Segundo a agência oficial Xinhua, o homem, identificado com o pseudónimo Yu Hu, foi forçado pela família a receber tratamento na cidade de Zhumadian, província central de Henan, no passado mês de outubro, após se ter divorciado da sua esposa.

O homem, de 32 anos, saiu do hospital depois de o seu companheiro ter contactado vários grupos LGBT (Lésbicas, Gays, Bissexuais e Transexuais) e de estes terem advertido a polícia.

Yu considera que a sua liberdade pessoal foi desrespeitada por ter sido obrigado a permanecer atado e ao receber ameaças de violência caso não cooperasse, pelo que apresentou queixa a um tribunal local no mês passado, que entretanto aceitou o caso.

"Fizeram-no simplesmente porque sou homossexual. Não se fala de quantas pessoas mais terão sido sujeitas a isto. Têm de assumir responsabilidade", apontou Yu.

"A liberdade pessoal dos cidadãos chineses está protegida por lei e não pode ser infringida pelos hospitais ou por familiares.
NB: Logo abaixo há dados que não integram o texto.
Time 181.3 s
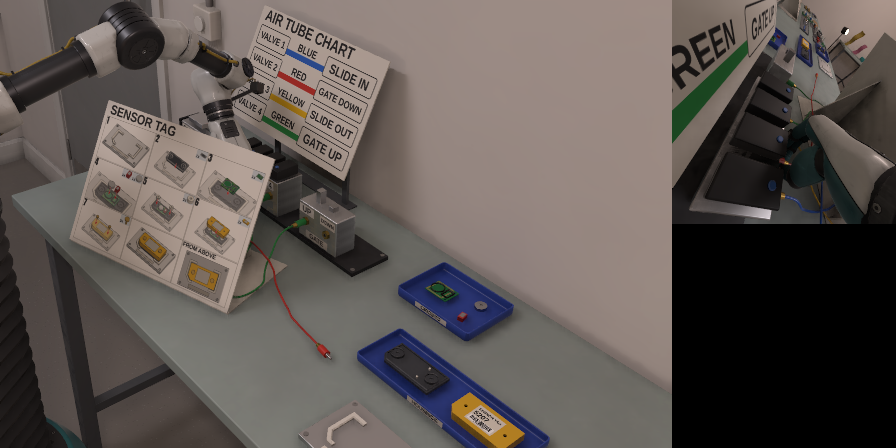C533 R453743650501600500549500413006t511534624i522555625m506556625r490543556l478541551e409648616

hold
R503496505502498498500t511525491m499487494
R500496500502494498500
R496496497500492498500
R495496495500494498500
É contra a lei internar alguém contra vontade do próprio", afirmou o advogado, Huang Rui.

Este não é o primeiro caso de denúncia de tratamentos para "corrigir" a orientação sexual em unidades de saúde chinesas.

Em 2014, um tribunal de Pequim obrigou um grupo de psicólogos da cidade de Chongqing, centro do país, a desculpar-se por tentar alterar a orientação sexual de um 'gay'.

Na China, a homossexualidade deixou de ser considerada uma doença mental em 2001, ainda que casos de discriminação sejam recorrentes, segundo grupos que defendem os direitos dos LGBT.